11:45	Richard Barella Clustering Real-time Test Failure Output for Triage and Analysis ABSTRACT. With hundreds of test failures each day, the workload for a dozen High-Performance Computing validation engineers becomes difficult to keep track of test failures and remember which failures have been seen before and which are unique. It is also difficult to take a look at the failures for a single regression run and easily tell which tests failed for the same reason. To solve both of these problems, the TextClust algorithm is used to cluster similar results together in real-time. First test failure text is preprocessed by removing lines that appeared in passed test results, then the processed text is passed into the TextClust algorithm for real-time clustering, and finally, the result is displayed in a web app showing a summary for each group of similar test failures.

12:45-14:30 Session 8: Tutorial

Chair:

Thomas Steinke

12:45

Mohamad Chaarawi

DAOS Update and Tutorial

ABSTRACT. DAOS (Distributed Asynchronous Object Storage) is a nextgen open-source scale-out storage stack designed from the ground up for persistent memory and NVMe storage offering extremely high bandwidth and IOPS. DAOS presents a rich, scalable storage interface unconstrained by traditional POSIX limitations and directly integrated with several data formats (e.g. HDF5) and frameworks (e.g. Spark). DAOS supports POSIX namespace encapsulation with relaxed compliance for smooth migration of applications. This talk will present a development update on DAOS, the upcoming 2.0 release and features, and a progress update on middleware support. We will also present the current applications that are being tested with DAOS, recent IO-500 performance numbers, and some of the systems and resources available for users to test their apps with DAOS.

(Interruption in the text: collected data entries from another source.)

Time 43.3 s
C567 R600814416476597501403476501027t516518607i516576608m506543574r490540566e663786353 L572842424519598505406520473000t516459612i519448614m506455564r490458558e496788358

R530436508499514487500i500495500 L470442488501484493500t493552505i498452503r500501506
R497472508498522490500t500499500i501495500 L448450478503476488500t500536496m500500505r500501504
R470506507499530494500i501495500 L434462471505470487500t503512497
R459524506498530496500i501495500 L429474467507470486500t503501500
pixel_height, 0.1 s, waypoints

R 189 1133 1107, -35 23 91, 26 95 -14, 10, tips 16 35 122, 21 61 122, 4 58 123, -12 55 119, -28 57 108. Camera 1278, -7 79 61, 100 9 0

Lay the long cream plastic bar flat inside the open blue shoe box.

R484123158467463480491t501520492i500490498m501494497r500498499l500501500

A tutorial/demo on how users will interact with DAOS and how it will integrate into existing application workflows will be given. A "field guide" will be presented to attendees on how to make the choice of which middleware and how to use that middleware with DAOS depending on the apps and workflows.

Finally, we outline some of the future directions and research ideas being explored within DAOS (accelerators, pipelining API etc.).

14:15

Amit Ruhela

Conference Closing Remarks - Day3